There are several ways to make PWM waveforms with a PCA.

One way is to use the native PWM mode where the period of the PWM mode is determined by how long it takes the low byte of the main PCA counter (Philips calls it the CL counter) to cycle through 256 counts. The PWM period is then controlled by bit selections in the control register that selects the clocking for the main PCA counter. On the '669 chip this is selectable from choices of Fosc/2, Fosc/6, an Externally applied clock on a particular pin, or from the Timer 0 overflow. With the external clock or the Timer 0 overflow option the PWM frequency would be 1/256 of the applied frequency. With the Fosc options the PWM frequency is limited to a net value of Fosc/512 or Fosc/1536. So in this mode for a 3 KHz PWM frequency your T1 overflow or external clock input would have to be 768 KHz. Or you could run your processor at 1.536 MHz or 4.608 MHz.

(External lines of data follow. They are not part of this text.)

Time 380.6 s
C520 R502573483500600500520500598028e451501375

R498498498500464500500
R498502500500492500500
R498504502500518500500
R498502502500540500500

The other way to generate PWMs with a PCA is to use the HIGH SPEED output mode wherein a full 16 bit mode is possible. The main PCA counter free runs with a count going from 0 to 65535. The 16-bit compare register for a particular PCA channel is set to a value to force the channel output to toggle when a compare match has occurred. In this scheme you configure an interrupt to software each time there is a match and then the ISR sets a new compare value for the next time the output should toggle. This requires two interrupts per PWM cycle and is a rather effective way to get a nice PWM with a large range of resolution. It clearly works better when the PWM frequency is a low as opposed to high. The scheme also has limitations if you try to do too many PWMs at one time in the PCA because of total processor interrupt load.

There is a modification of the above method that can also be used wherein the main PCA counter is set to generate a processor interrupt whenever it overflows. It is possible in this scheme to re-program the value of the main PCA counter in the interrupt such that the total period is less than the 65536 counts as described above. For slower clocking rates the PCA counter could be set to count for say 4000 clocks. If this mode is used the PCA counter overflow interrupt has the job of setting all the PWM outputs that are used to a particular output level. The same interrupt can then set the capture registers to appropriate values for the duty cycle of each PWM signal to be output from values stored in RAM. Each individual PCA channel in this method is set to HIGH SPEED OUTPUT mode and the output signal will toggle to the other state at match time. Using this scheme it is possible to make up to 5 PWM signals out of a single PCA module that are all synchronized using a single software interrupt per PWM cycle. The major drawback of this method is that there will be some possible jitter to the PWM cycle time as the software gets into the interrupt and re-programs the new value for the main PCA counter. The jitter can be eliminated through very careful programming as long as it is not necessary to produce PWM signals that go close to 0% or 100% duty cycle (say limited to a 10% to 90% range).

Hope all that helps.
Michael Karas